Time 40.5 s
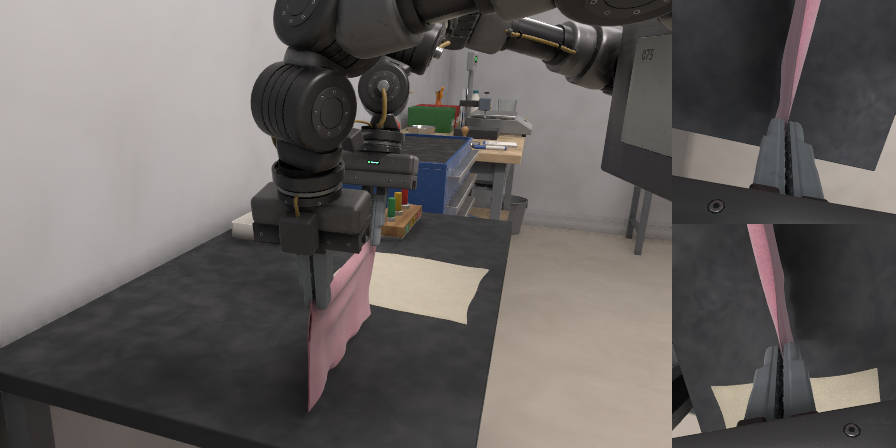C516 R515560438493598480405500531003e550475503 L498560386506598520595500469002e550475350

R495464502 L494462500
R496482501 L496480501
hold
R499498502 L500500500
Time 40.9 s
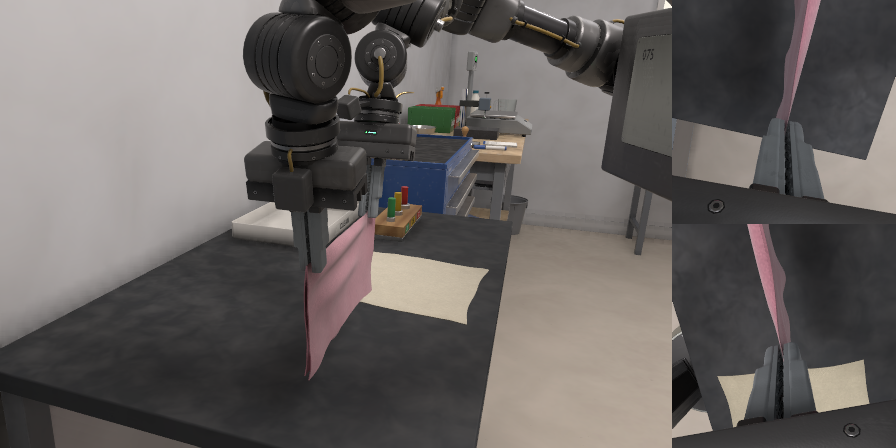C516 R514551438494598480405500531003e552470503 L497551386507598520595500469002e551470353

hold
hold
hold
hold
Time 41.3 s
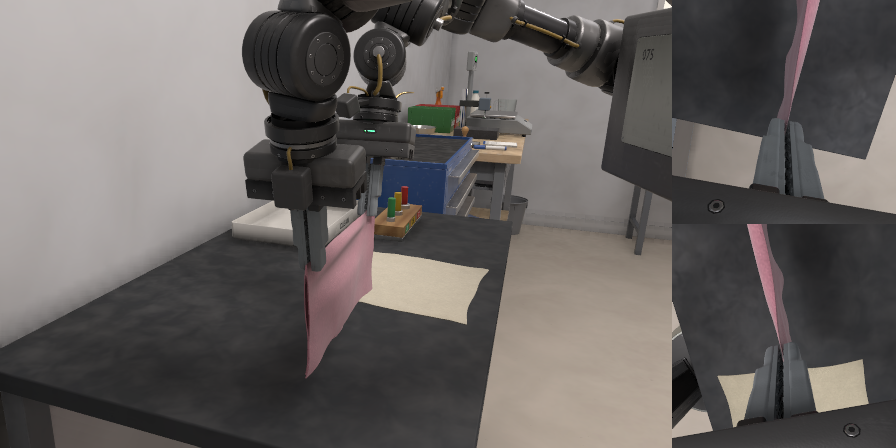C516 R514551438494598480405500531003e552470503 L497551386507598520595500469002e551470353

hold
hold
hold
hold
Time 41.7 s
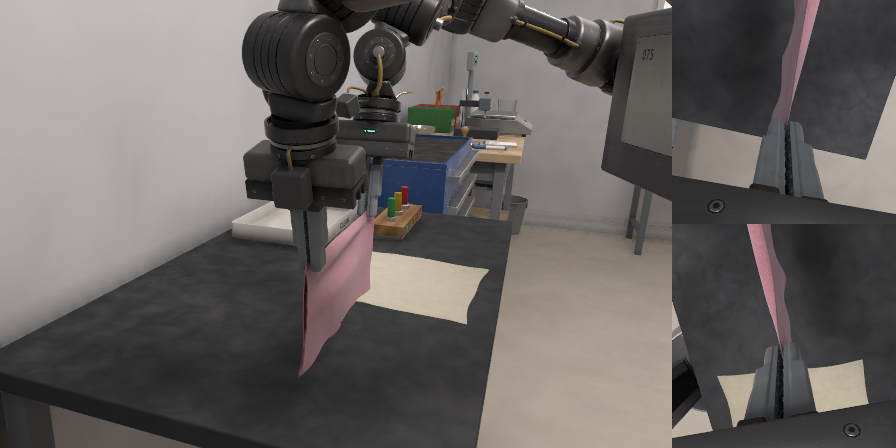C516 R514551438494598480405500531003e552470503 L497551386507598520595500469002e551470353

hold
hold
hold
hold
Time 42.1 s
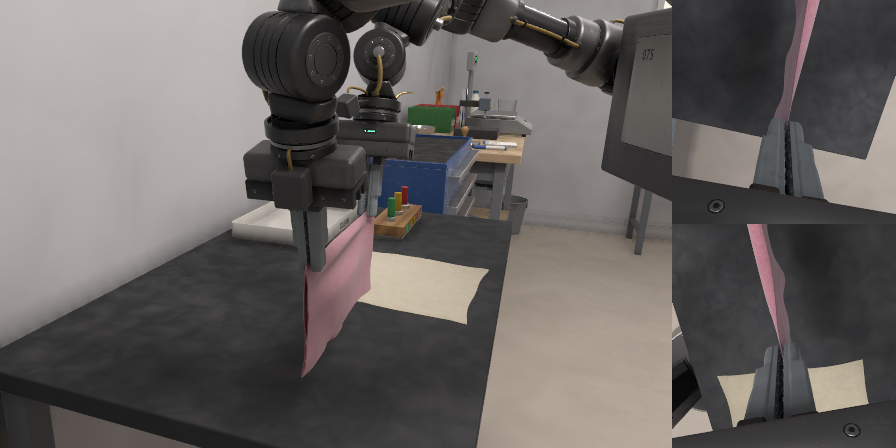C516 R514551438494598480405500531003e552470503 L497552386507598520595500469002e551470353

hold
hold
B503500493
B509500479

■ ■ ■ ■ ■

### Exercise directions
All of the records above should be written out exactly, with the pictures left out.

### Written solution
Time 40.5 s
C516 R515560438493598480405500531003e550475503 L498560386506598520595500469002e550475350

R495464502 L494462500
R496482501 L496480501
hold
R499498502 L500500500
Time 40.9 s
C516 R514551438494598480405500531003e552470503 L497551386507598520595500469002e551470353

hold
hold
hold
hold
Time 41.3 s
C516 R514551438494598480405500531003e552470503 L497551386507598520595500469002e551470353

hold
hold
hold
hold
Time 41.7 s
C516 R514551438494598480405500531003e552470503 L497551386507598520595500469002e551470353

hold
hold
hold
hold
Time 42.1 s
C516 R514551438494598480405500531003e552470503 L497552386507598520595500469002e551470353

hold
hold
B503500493
B509500479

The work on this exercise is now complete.